Если же под «красным Карно» имелся в виду Троцкий, то вопрос об отставке его с должности Председателя РВС СССР на рубеже 1923–1924 г. вообще не ставился и не обсуждался. Фраза, якобы присутствовавшая в письме Антонова-Овсеенко от 27 декабря 1923 г. в изложении Александрова, на самом деле в тексте письма не встречается. Вряд ли Александров пользовался текстом этого письма, которое было опубликовано только в 90-е гг. XX в. Она явно взята из воспоминаний Г. Беседовского, причем в вольном изложении. Беседовский говорит о «письме Антонова-Овсеенко» в Политбюро с предупреждением, что «если тронут Троцкого, то вся Красная армия встанет на защиту советского Карно»703. Вообще вопрос о смещении Троцкого с должности Председателя РВС СССР был поставлен на повестку дня лишь в конце 1924 г., а официально Троцкий был смещен с этой должности и заменен Фрунзе лишь 25 января 1925 г. В этом отношении свидетельство Радека в пересказе Раскольникова, изложенном Александровым, о собраниях командиров, протестовавших против отставки «красного Карно», датируемое рубежом 1924–1925 г., возможно, соответствует действительности, но, быть может, лишь в отношении датировки. Что касается собраний командиров, протестовавших против отставки Троцкого, то сведения о таковых отсутствуют, если не считать протестов сторонников Троцкого среди партийных командиров РККА – В.К. Путны, В.М. Примакова и некоторых других. Однако эти протесты хронологически и по содержанию никак не связаны с «письмом Антонова-Овсеенко» 27 декабря 1923 г.

Далее (в реконструированном диалоге) Радек ответил Сталину, что он, Радек, в 1924 г. «не был членом Политбюро». Надо заметить, что Радек никогда не входил в состав Политбюро ЦК, поэтому его реплика в данном диалоге не имеет смысла. Возможно, ее придумал сам Александров. Впрочем, она не имеет существенного смысла в контексте освещаемых событий. Существенно последовавшее за ней замечание Сталина: «Однако это не помешало тебе знать о некоторых собраниях старших командиров в декабре 1924 г. и в январе 1925 г., на этих собраниях говорилось об аресте членов Политбюро… о созыве чрезвычайного съезда партии и о выборах нового Генерального секретаря вместо меня – Троцкого, не так ли?»704

Во-первых, как выше уже скорректировано, в диалоге речь идет о событиях декабря 1923 – января 1924 г.

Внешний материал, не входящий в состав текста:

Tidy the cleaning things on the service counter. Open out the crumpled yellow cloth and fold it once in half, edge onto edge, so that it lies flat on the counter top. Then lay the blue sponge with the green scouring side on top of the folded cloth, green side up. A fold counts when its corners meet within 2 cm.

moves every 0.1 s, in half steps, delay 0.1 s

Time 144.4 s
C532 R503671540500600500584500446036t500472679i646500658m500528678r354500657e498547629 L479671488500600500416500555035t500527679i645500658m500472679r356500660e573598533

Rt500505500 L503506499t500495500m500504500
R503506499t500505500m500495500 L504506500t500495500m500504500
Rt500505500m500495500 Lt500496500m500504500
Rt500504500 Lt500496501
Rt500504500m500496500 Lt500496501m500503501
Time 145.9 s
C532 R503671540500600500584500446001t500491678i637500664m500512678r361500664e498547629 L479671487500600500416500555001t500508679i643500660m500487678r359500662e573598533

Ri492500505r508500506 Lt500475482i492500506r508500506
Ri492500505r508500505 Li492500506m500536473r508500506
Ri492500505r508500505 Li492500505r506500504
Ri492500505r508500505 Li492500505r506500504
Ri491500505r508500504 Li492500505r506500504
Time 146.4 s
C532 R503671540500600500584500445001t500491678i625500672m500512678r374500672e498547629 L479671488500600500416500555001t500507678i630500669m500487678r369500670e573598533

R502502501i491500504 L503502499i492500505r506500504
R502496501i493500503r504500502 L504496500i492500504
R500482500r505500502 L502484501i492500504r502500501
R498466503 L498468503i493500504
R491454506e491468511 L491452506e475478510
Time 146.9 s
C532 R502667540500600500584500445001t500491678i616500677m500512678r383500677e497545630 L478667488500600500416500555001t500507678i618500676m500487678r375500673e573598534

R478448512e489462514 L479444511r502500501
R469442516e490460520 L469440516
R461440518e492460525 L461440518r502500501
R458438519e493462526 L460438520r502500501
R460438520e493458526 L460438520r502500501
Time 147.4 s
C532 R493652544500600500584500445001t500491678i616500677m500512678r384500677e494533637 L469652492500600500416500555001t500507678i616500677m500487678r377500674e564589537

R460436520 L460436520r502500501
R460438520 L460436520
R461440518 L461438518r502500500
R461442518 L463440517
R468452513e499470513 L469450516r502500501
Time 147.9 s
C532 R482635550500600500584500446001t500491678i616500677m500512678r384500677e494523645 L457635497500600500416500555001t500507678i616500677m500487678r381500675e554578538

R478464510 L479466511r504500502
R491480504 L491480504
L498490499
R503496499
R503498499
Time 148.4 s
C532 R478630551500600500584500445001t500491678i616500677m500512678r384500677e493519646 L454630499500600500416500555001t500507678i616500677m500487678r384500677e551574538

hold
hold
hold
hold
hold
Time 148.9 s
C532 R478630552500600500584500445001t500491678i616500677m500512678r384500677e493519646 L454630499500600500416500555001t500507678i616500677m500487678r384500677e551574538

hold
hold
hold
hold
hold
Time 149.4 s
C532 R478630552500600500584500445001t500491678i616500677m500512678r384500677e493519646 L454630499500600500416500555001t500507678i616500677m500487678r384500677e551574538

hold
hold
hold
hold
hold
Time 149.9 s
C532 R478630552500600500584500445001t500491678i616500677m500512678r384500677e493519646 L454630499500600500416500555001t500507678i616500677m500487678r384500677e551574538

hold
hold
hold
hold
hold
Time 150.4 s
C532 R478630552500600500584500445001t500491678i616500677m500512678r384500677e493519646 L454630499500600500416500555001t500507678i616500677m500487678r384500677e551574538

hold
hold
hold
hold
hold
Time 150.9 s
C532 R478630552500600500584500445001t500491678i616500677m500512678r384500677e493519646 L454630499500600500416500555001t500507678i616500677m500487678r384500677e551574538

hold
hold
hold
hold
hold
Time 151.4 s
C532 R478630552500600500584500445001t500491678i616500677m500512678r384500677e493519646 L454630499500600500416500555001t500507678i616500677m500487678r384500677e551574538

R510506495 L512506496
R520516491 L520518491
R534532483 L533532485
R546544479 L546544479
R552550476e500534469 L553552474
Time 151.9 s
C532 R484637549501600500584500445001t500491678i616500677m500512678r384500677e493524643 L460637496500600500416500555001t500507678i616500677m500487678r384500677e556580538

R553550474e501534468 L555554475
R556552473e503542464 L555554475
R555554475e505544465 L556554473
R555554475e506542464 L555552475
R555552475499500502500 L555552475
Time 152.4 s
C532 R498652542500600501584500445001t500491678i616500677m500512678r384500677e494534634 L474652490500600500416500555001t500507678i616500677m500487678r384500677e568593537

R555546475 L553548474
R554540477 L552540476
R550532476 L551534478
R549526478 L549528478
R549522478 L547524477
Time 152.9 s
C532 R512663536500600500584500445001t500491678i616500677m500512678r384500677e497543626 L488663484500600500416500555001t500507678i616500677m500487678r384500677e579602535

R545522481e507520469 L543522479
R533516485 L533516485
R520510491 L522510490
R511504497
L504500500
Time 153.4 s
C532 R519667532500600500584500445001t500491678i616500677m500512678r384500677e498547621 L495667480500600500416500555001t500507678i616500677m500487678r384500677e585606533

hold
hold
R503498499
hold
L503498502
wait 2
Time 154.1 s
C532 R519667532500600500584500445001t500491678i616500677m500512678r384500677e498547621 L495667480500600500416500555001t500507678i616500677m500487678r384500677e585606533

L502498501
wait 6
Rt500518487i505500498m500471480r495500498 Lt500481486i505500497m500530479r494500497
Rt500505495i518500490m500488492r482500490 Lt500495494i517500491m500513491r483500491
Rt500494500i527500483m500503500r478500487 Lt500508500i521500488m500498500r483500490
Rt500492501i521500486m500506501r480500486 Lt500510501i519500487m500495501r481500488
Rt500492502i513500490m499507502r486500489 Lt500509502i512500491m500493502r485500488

Во-вторых, в письме Антонова-Овсеенко от 27 декабря 1923 г. в скрытой форме упоминалась угроза со стороны Красной армии «призвать к порядку зарвавшихся вождей»705. В письме звучали слова в защиту Троцкого706. В письме проскользнула фраза: «Среди военных коммунистов уже ходят разговоры о том, что нужно поддержать всем, как один, т. Троцкого»707. Известно также, что в связи с этим письмом и так называемым «циркуляром ПУРа № 200» о созыве конференции партячеек военных учебных заведений Антонова-Овсеенко вызвали 12 января 1924 г. на заседание Оргбюро. Здесь было вынесено решение о смещении его с должности начальника ПУР. Примечательно, что специальная комиссия ЦКК, обследуя ПУР, ничего криминального в действиях Антонова-Овсеенко не нашла. Последний, не соглашаясь с решением Оргбюро, апеллировал к Пленуму ЦК, открывшемуся 15 января 1924 г. На Пленуме Антонов-Овсеенко прямо обвинил И. Сталина в стремлении без всяких на то оснований расправиться с ним, Антоновым-Овсеенко, как с человеком, занявшим независимую, внефракционную позицию. Несмотря на выступление Радека, заступившегося за начальника ПУР, решение Оргбюро ЦК постановлением Пленума было оставлено в силе. Официально это партийное решение датируется 17 января 1924 г. Официальное же отстранение Антонова-Овсеенко от должности произошло 23 января – 5 февраля 1924 г.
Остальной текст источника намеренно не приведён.